Moctezuma II or Montezuma II (1466-1520; Aztec emperor, c. 1502-1520) is sometimes referred to as Moctezuma, only. The use of a reginal number is only for modern distinction from the "other" Moctezuma, referred to as Moctezuma I.

Another way to distinguish them besides using Roman numerals is that Moctezuma I was Moctezuma Ilhuicamina and Moctezuma II was Moctezuma Xocoyotzin. The first means "lone who shoots an arrow into the sky". Xocoyotzin simply means "the youngest".

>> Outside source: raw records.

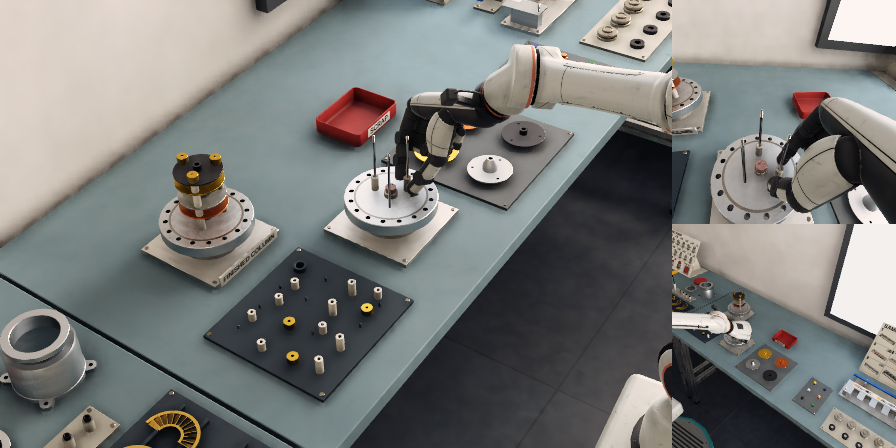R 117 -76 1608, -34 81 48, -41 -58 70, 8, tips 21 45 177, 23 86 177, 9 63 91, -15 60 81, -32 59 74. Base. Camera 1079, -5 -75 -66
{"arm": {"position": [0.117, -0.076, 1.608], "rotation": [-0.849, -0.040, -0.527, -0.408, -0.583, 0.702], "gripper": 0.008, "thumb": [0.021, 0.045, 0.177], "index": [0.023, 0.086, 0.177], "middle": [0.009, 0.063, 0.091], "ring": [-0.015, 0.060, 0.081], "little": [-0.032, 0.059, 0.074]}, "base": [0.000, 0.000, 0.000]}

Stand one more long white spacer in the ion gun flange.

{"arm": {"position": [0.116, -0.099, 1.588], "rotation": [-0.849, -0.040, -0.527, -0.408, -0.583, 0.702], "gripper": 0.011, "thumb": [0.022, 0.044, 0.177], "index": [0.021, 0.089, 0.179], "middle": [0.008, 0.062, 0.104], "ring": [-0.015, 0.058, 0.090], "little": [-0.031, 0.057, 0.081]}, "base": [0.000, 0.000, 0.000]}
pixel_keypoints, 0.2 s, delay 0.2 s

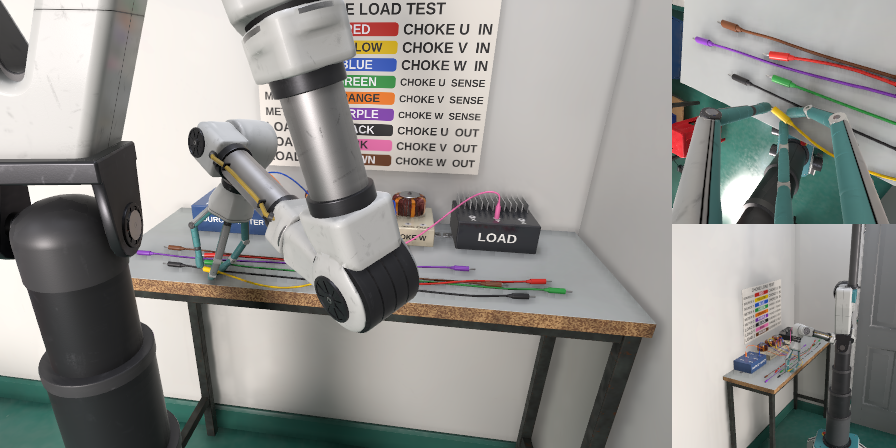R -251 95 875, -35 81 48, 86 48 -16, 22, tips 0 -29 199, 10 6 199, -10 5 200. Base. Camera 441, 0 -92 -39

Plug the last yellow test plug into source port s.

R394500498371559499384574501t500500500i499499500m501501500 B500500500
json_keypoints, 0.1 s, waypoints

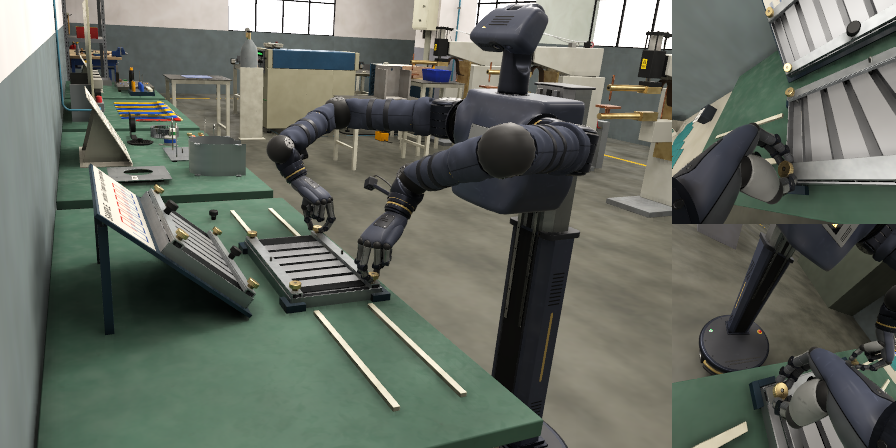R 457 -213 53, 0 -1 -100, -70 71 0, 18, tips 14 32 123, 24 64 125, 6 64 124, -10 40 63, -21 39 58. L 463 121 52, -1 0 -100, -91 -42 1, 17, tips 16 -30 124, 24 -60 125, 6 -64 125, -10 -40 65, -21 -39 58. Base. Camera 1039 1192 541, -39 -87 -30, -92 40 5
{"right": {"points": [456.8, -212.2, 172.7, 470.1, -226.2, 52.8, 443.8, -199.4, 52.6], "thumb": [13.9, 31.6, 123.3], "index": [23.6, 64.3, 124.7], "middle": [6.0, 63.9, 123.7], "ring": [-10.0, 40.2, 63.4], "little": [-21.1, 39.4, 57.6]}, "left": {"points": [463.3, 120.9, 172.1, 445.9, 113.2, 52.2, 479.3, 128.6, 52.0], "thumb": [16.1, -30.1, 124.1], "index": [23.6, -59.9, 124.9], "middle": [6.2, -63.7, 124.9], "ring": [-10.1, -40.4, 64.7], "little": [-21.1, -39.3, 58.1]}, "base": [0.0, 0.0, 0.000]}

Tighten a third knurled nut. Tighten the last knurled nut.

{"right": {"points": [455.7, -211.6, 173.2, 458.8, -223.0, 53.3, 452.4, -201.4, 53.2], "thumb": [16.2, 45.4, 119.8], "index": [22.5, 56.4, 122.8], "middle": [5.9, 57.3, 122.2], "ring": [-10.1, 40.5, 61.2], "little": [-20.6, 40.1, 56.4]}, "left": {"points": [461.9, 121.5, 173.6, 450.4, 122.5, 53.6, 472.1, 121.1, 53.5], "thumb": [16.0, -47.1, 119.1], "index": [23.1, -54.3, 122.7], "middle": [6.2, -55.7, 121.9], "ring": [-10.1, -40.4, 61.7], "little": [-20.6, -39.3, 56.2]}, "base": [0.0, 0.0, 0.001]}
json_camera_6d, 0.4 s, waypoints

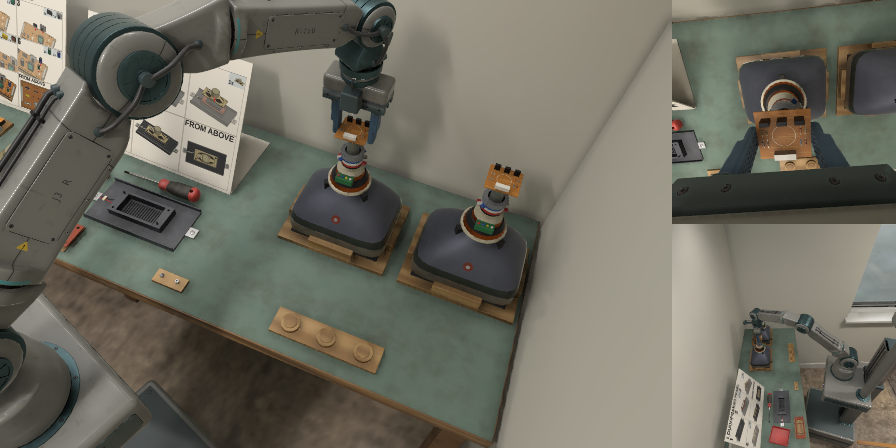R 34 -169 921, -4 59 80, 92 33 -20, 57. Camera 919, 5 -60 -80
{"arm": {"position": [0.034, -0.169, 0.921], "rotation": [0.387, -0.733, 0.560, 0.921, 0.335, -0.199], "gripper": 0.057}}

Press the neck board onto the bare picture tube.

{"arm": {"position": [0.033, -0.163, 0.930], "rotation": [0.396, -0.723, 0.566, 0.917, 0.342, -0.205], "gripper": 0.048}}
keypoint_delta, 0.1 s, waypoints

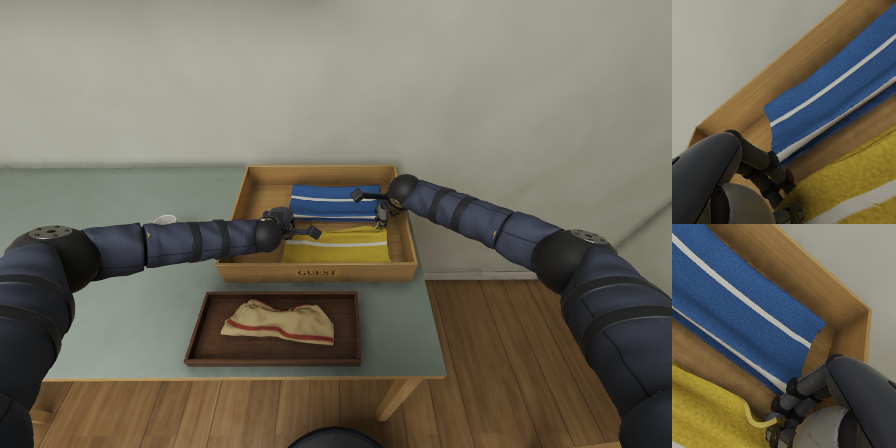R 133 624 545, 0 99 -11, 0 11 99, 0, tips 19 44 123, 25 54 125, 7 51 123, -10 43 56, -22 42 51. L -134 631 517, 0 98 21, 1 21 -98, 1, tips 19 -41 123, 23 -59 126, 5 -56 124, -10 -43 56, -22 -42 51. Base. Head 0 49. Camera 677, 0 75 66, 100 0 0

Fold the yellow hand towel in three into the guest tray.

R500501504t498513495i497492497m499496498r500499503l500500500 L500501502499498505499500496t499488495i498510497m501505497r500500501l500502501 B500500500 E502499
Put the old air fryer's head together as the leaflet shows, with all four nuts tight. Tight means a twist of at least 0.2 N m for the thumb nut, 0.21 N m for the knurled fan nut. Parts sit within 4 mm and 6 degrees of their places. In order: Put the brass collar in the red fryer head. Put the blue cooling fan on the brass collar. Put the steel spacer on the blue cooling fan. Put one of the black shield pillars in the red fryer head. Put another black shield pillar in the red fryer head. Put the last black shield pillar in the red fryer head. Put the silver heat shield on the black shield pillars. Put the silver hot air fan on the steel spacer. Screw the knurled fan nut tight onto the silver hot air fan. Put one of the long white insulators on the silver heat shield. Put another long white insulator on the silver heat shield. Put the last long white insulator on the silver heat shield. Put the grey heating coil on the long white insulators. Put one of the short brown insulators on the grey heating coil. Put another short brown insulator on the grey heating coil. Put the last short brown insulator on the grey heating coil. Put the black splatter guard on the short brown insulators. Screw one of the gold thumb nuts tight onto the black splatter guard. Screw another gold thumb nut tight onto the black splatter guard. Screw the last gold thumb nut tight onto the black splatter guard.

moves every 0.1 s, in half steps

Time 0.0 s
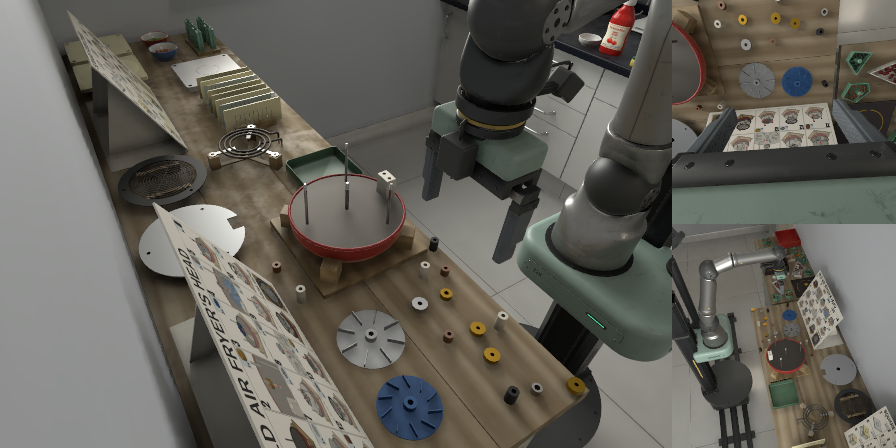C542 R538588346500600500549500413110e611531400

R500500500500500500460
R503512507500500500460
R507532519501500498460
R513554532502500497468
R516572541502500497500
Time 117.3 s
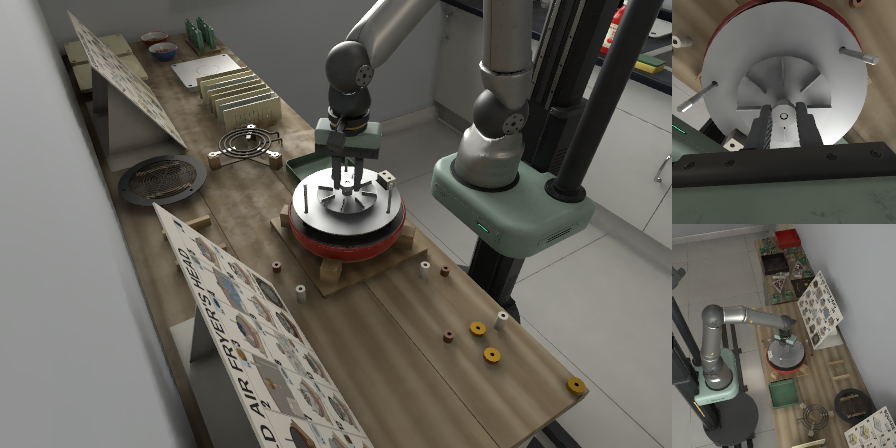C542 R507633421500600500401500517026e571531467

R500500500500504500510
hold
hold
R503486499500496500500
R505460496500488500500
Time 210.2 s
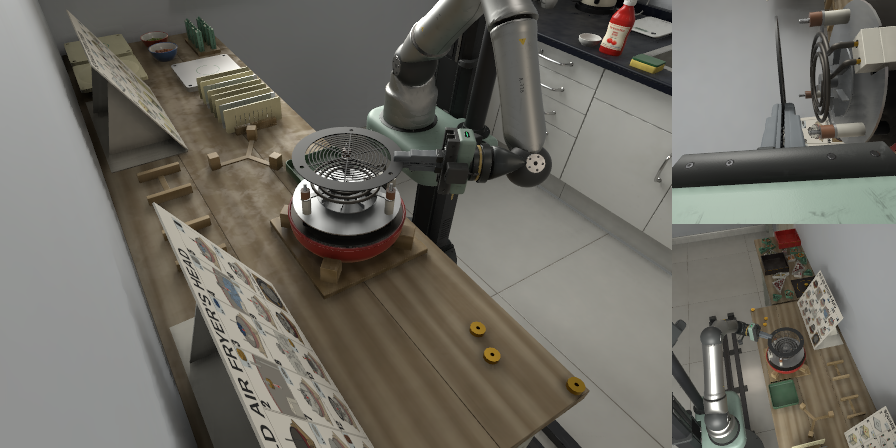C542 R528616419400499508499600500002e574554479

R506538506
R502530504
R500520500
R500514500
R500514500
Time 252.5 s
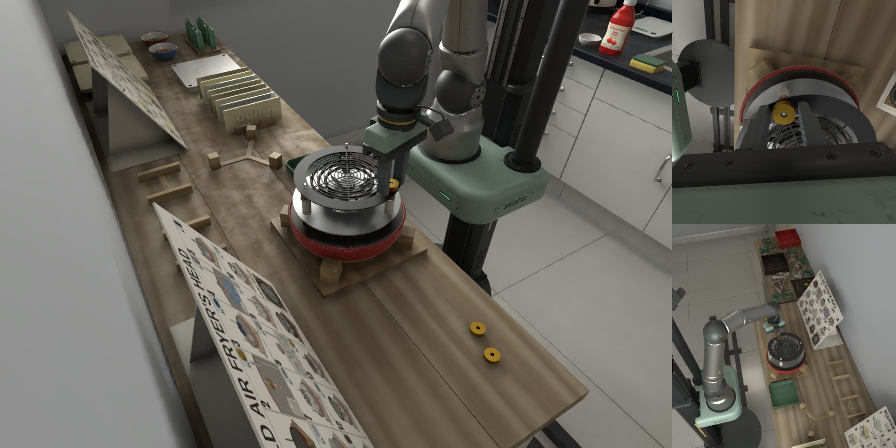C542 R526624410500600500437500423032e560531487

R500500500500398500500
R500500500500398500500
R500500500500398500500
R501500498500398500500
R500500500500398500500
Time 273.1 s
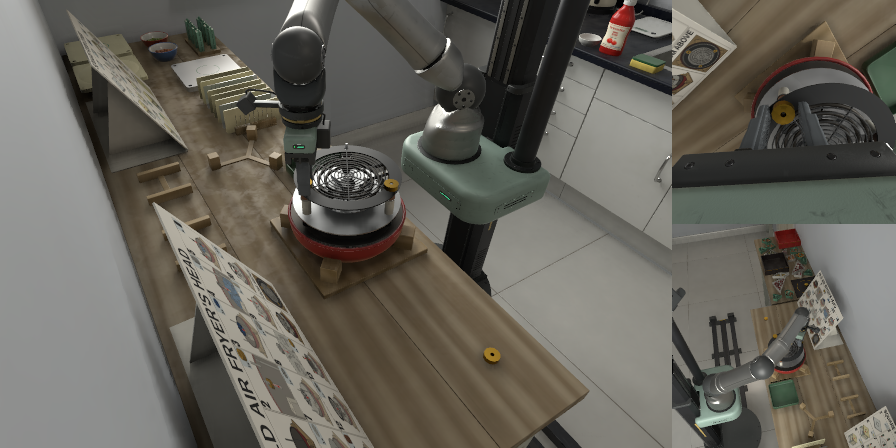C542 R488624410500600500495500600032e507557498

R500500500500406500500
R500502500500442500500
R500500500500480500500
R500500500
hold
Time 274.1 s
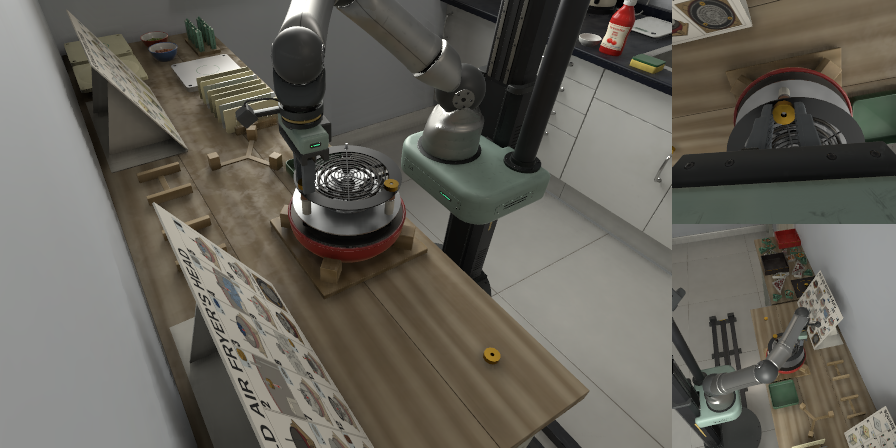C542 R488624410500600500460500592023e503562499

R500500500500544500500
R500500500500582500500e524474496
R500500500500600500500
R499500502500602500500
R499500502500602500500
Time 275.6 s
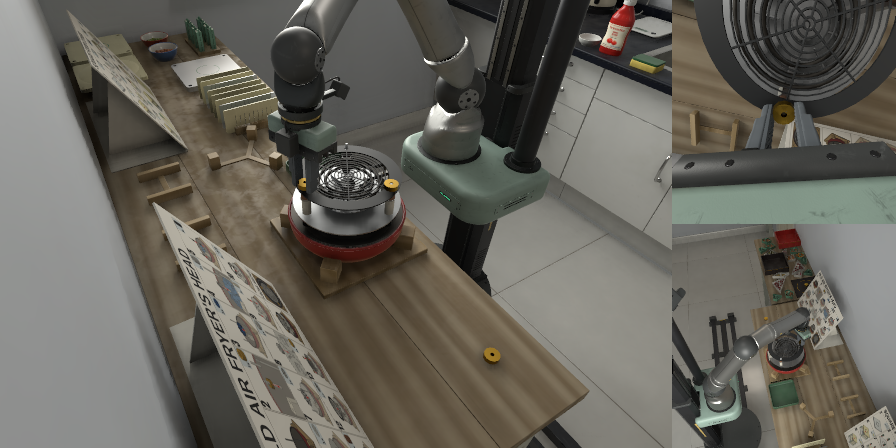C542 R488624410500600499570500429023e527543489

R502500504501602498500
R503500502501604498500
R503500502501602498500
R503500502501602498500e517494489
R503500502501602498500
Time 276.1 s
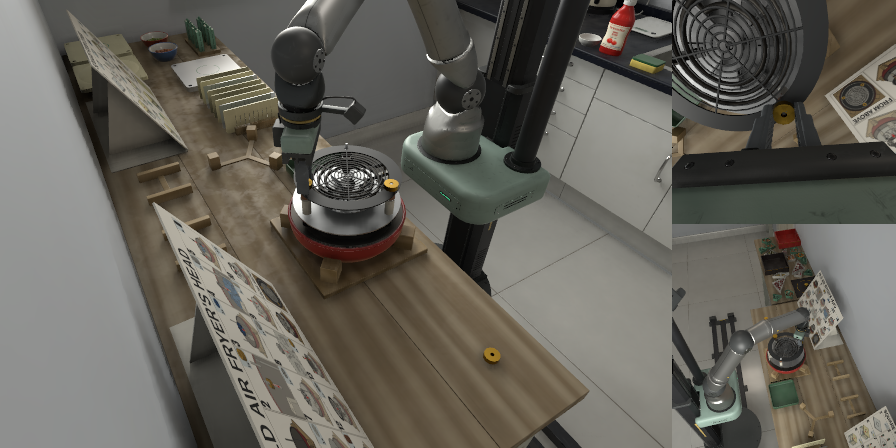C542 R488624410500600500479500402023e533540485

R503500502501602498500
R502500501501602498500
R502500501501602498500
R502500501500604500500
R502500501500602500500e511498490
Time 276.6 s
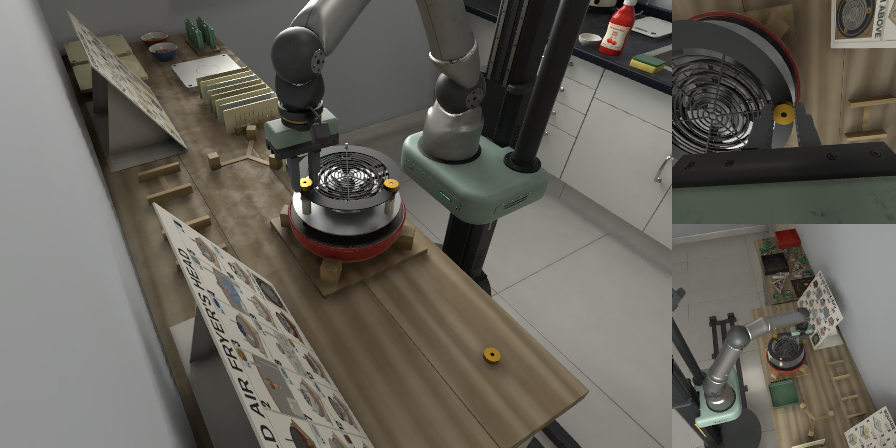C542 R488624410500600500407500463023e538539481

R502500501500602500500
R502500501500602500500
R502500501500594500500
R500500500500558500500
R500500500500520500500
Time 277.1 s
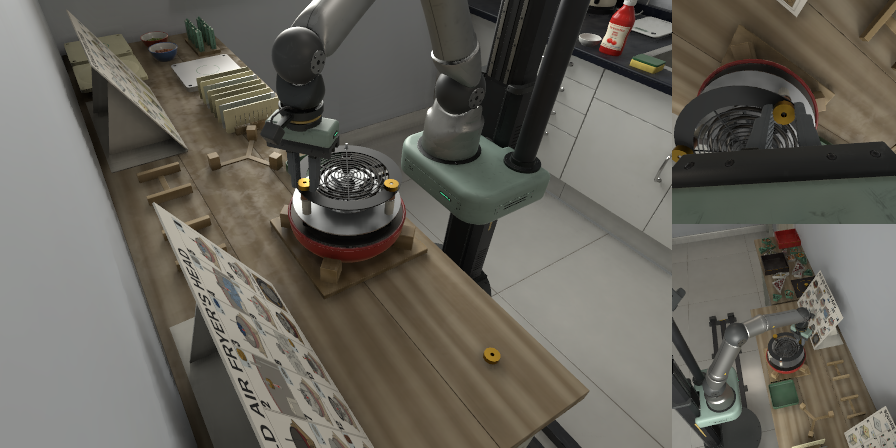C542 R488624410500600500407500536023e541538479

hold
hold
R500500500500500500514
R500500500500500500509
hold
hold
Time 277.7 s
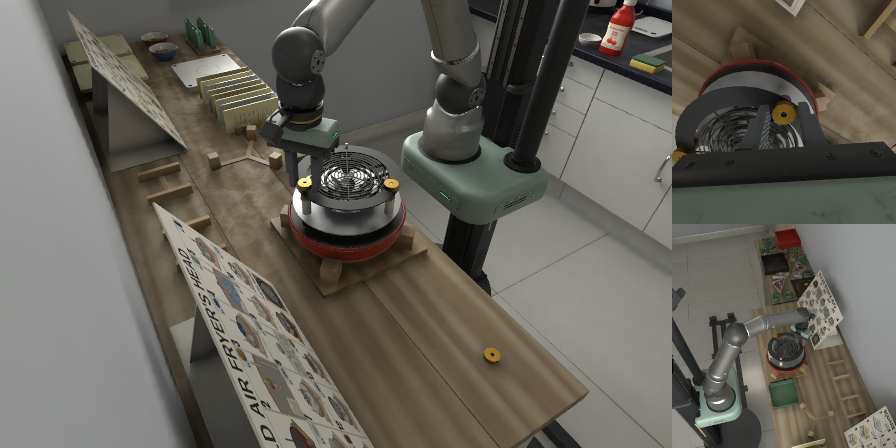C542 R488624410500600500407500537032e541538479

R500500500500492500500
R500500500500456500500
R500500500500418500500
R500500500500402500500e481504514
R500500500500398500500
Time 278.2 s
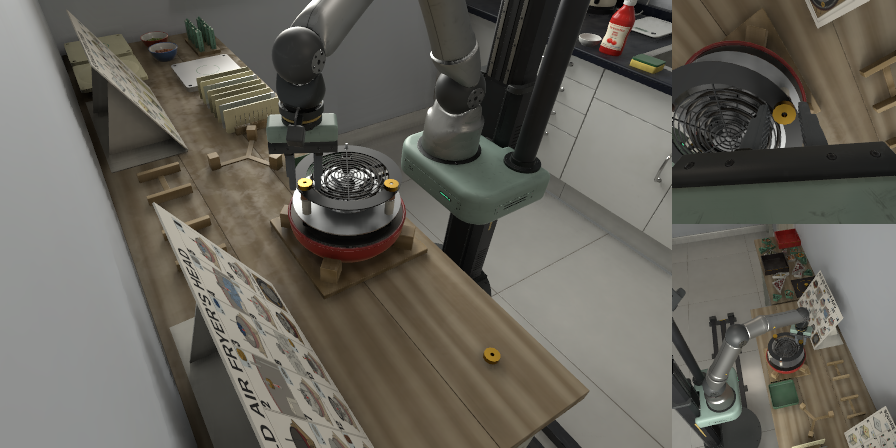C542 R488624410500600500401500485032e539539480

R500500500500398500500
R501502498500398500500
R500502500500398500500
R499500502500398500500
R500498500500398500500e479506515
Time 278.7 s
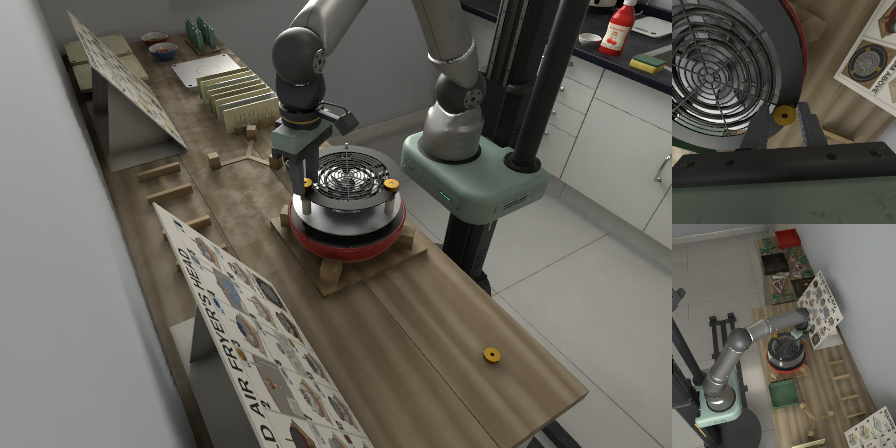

Moctezuma II, heir of Auitzotl, was the Aztec ruler of the city of Tenochtitlan who increased the power of Tenochtitlan to utterly dominate its sister cities of Texcoco and Tlatelolco. Legend has it that there were eight signs in the ten years prior to the arrival of the Spanish conquistadors, signalling the collapse of the Aztec empire. These were:

  1. A pillar of fire appeared in the night sky (possibly a comet?);
  2. A comet appeared in the sky during the day.
  3. The temple of Huitzilopochtli was destroyed by fire;
  4. A bolt of lightning struck the Tzonmolco temple.
  5. Tenochtitlan was flooded;
  6. Strange people with many heads but one body were seen walking through that city;
  7. A woman was heard weeping a dirge for the Aztecs;
  8. A strange bird was caught. When Moctezuma looked into its mirror-like eyes, he saw unfamilar men landing on the coast.

In the spring of 1519, he received the first reports of aliens landing on the east coast of his empire. On November 8, 1519, he met Cortés, whom he believed to be the god Quetzalcoatl.

During Cortes's absence, the deputy governor decreed that the Aztec ritual of human sacrifice must stop. The people rose up in revolt, and the Spanish seized Moctezuma as a captive. On July 1, 1520, in an effort to assuage the raging mob, Moctezuma appeared on the balcony of his palace, appealing to his countrymen to retreat. The people were appalled by their emperor's complicity with the Spanish and pelted him with rocks and darts. He died a short time after the attack. Moctezuma was then succeeded by Cuitlahuac and Cuauhtemoc. By the following year, the Aztec empire had entirely succumbed to the Spanish.